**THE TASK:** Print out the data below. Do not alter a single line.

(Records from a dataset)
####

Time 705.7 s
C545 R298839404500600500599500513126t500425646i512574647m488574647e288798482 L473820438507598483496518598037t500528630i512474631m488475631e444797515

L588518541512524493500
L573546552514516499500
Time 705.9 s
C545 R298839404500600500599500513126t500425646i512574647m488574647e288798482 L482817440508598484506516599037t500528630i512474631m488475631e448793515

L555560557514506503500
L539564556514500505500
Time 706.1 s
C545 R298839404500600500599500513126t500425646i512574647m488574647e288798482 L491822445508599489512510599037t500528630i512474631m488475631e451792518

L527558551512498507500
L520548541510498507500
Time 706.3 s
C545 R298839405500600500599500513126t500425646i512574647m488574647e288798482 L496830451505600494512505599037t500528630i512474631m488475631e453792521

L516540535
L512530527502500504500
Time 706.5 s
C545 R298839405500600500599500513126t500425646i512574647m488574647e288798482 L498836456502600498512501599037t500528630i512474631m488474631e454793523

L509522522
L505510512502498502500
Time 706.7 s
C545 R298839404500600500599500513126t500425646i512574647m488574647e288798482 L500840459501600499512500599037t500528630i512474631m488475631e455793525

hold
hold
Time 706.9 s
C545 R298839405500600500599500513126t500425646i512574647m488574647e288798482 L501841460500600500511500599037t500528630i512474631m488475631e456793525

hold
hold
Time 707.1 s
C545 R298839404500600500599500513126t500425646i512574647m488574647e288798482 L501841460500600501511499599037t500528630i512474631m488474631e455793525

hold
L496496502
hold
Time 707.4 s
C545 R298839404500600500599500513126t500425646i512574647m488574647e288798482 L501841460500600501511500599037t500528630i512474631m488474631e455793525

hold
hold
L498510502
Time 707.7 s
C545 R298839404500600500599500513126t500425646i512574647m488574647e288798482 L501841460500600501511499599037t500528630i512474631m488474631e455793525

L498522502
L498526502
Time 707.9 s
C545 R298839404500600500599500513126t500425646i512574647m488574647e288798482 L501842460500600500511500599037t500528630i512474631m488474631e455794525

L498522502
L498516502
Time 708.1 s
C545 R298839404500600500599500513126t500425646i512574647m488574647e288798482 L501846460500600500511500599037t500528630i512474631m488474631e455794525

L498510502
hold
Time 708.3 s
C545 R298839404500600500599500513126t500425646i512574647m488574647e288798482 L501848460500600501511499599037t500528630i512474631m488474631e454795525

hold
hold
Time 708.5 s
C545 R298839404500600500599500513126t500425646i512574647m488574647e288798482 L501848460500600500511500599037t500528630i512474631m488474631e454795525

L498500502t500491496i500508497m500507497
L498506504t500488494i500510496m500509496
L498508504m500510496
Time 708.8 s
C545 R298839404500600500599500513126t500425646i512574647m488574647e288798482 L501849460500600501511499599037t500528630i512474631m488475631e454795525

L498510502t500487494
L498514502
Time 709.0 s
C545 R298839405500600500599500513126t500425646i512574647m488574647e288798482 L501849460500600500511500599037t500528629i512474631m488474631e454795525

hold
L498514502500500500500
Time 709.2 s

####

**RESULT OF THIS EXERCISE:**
Time 705.7 s
C545 R298839404500600500599500513126t500425646i512574647m488574647e288798482 L473820438507598483496518598037t500528630i512474631m488475631e444797515

L588518541512524493500
L573546552514516499500
Time 705.9 s
C545 R298839404500600500599500513126t500425646i512574647m488574647e288798482 L482817440508598484506516599037t500528630i512474631m488475631e448793515

L555560557514506503500
L539564556514500505500
Time 706.1 s
C545 R298839404500600500599500513126t500425646i512574647m488574647e288798482 L491822445508599489512510599037t500528630i512474631m488475631e451792518

L527558551512498507500
L520548541510498507500
Time 706.3 s
C545 R298839405500600500599500513126t500425646i512574647m488574647e288798482 L496830451505600494512505599037t500528630i512474631m488475631e453792521

L516540535
L512530527502500504500
Time 706.5 s
C545 R298839405500600500599500513126t500425646i512574647m488574647e288798482 L498836456502600498512501599037t500528630i512474631m488474631e454793523

L509522522
L505510512502498502500
Time 706.7 s
C545 R298839404500600500599500513126t500425646i512574647m488574647e288798482 L500840459501600499512500599037t500528630i512474631m488475631e455793525

hold
hold
Time 706.9 s
C545 R298839405500600500599500513126t500425646i512574647m488574647e288798482 L501841460500600500511500599037t500528630i512474631m488475631e456793525

hold
hold
Time 707.1 s
C545 R298839404500600500599500513126t500425646i512574647m488574647e288798482 L501841460500600501511499599037t500528630i512474631m488474631e455793525

hold
L496496502
hold
Time 707.4 s
C545 R298839404500600500599500513126t500425646i512574647m488574647e288798482 L501841460500600501511500599037t500528630i512474631m488474631e455793525

hold
hold
L498510502
Time 707.7 s
C545 R298839404500600500599500513126t500425646i512574647m488574647e288798482 L501841460500600501511499599037t500528630i512474631m488474631e455793525

L498522502
L498526502
Time 707.9 s
C545 R298839404500600500599500513126t500425646i512574647m488574647e288798482 L501842460500600500511500599037t500528630i512474631m488474631e455794525

L498522502
L498516502
Time 708.1 s
C545 R298839404500600500599500513126t500425646i512574647m488574647e288798482 L501846460500600500511500599037t500528630i512474631m488474631e455794525

L498510502
hold
Time 708.3 s
C545 R298839404500600500599500513126t500425646i512574647m488574647e288798482 L501848460500600501511499599037t500528630i512474631m488474631e454795525

hold
hold
Time 708.5 s
C545 R298839404500600500599500513126t500425646i512574647m488574647e288798482 L501848460500600500511500599037t500528630i512474631m488474631e454795525

L498500502t500491496i500508497m500507497
L498506504t500488494i500510496m500509496
L498508504m500510496
Time 708.8 s
C545 R298839404500600500599500513126t500425646i512574647m488574647e288798482 L501849460500600501511499599037t500528630i512474631m488475631e454795525

L498510502t500487494
L498514502
Time 709.0 s
C545 R298839405500600500599500513126t500425646i512574647m488574647e288798482 L501849460500600500511500599037t500528629i512474631m488474631e454795525

hold
L498514502500500500500
Time 709.2 s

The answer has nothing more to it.